Why do we need antitrust laws? Why do mergers need government approval? Or are you a libertarian who believes in unfettered capitalism?
Where does it end? What if I threatened you with violence to sell your business? Is that OK? You might correctly say "that's illegal". If so, does that stipulate we do need laws? How far can coercion go while still being legal? What if I also own your key suppliers? What if you run a veterinarian practice and I jack up the price of all your meds, radiological film, etc if you don't sell?

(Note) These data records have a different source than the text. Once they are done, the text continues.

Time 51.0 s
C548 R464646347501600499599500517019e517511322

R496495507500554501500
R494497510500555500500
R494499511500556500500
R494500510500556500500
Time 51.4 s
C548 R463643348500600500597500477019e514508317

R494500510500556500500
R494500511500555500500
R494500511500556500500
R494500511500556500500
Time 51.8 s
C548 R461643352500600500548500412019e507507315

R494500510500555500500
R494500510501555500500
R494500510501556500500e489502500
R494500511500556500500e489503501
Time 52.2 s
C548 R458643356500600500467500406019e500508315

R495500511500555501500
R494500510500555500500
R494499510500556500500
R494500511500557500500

What if I own the major pet insurance providers and decide that your practice, if you don't sell, is no longer covered by my insurance?
> 2. If above is ok
It's not.
> 3. Going to the article it is clear enough. These industries just are not lucrative to begin with
They're engaged in anticompetitive behavior but on a local level so it tends to escape scrutiny. Unfortunately, if you dog is sick and you like in Cincinatti, you don't really have the option to go Reno where there's (for now at least) a cheaper option.
This is all just rent-seeking behavior. Nothing about this is productive. The people who engage in this should be treated the same way profitters are in wars and natural disasters, which historically hasn't been a fine or legal sanctions. I'll put it that way.
> 4. Somehow leaving money on the table in the form of a backlog is bad?
That's what rent-seeking is. It's unproductive extraction of wealth by removing all other options.
Wait until PE comes for your ISP and suddenly a 1gig fiber connection is $300/month. What are you going to do then? Start your own ISP? Good luck with that.